A group of scientists were taking a stroll circumnavigating the crater rim
Group portrait on the summit. I have been doing these kind of shots a couple times this year and I enjoy them. I add a fisheye lens to my Nikon body, then strap it via a mini-tripod to the end of a ski pole, then hold it about six feet above our heads.

Anna presents our dinner spread at LEH

The shot above and the next two below are from the inside of the fumaroles at LEH.
Danny hopes the ceiling doesn't collapse.

Danny checks out a crashed coast guard helicopter from 1971.
On the descent, Joe Harrigan collects his timelapse camera rig.
Erebus's upper cone and lower shield flanks.
Joe takes a swig of water on hour 18. I shot this photo at 12:04am, with the sun fairly high in the ski to the south of us. Most of us were feeling pretty worked by this point - we had been bucked around by large sastrugi mounds, choked by 2-stroke exhaust, blasted by constant high elevation sunlight, sleep deprived, and oxygen-deprived. Only an hour back to MCM.
Just about down onto the sea ice where our extra fuel depot waited.
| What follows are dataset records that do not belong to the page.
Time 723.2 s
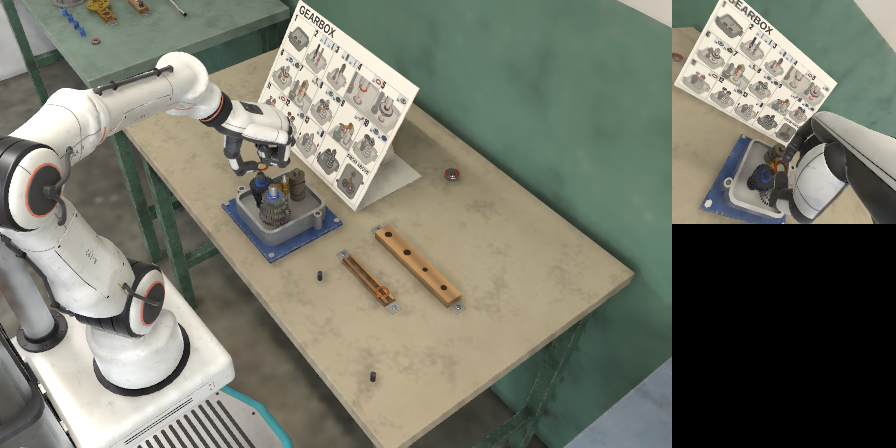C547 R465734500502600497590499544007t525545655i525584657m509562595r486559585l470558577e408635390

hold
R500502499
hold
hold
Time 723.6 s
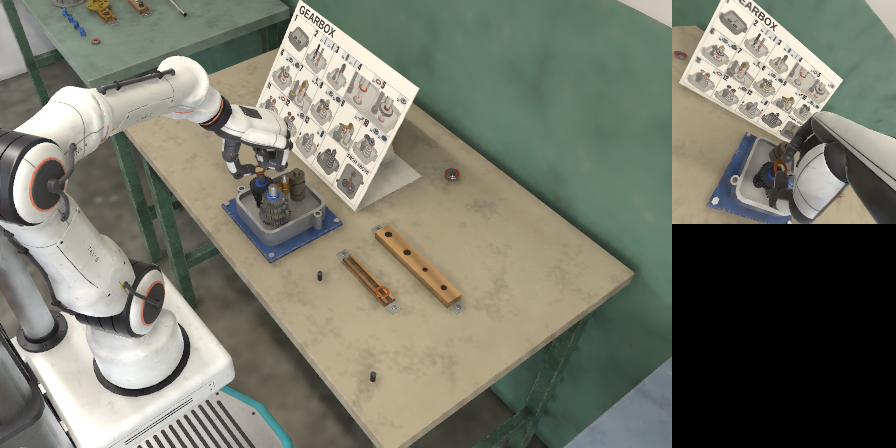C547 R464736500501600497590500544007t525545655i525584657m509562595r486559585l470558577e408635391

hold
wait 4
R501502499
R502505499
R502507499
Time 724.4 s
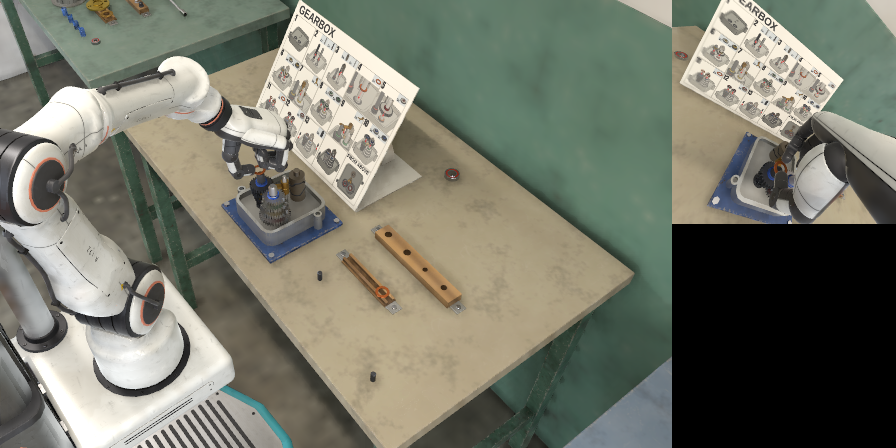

Just moments to go before a donut-rally.
We paused briefly on our way home to view our ascent route of Erebus again. It climbes around the left side, then comes up to the summit from behind.
The Barne Glacier is a beautiful land-mark. It also juts into the sea ice, exerting enough force to consistantly crack the sea ice in a few places. These cracks are getting too wide to drive over currently. But they are always surrounded by wildlife.
An adelie saw us and became curious. It waddled a few hundred meters just to see what we were all about.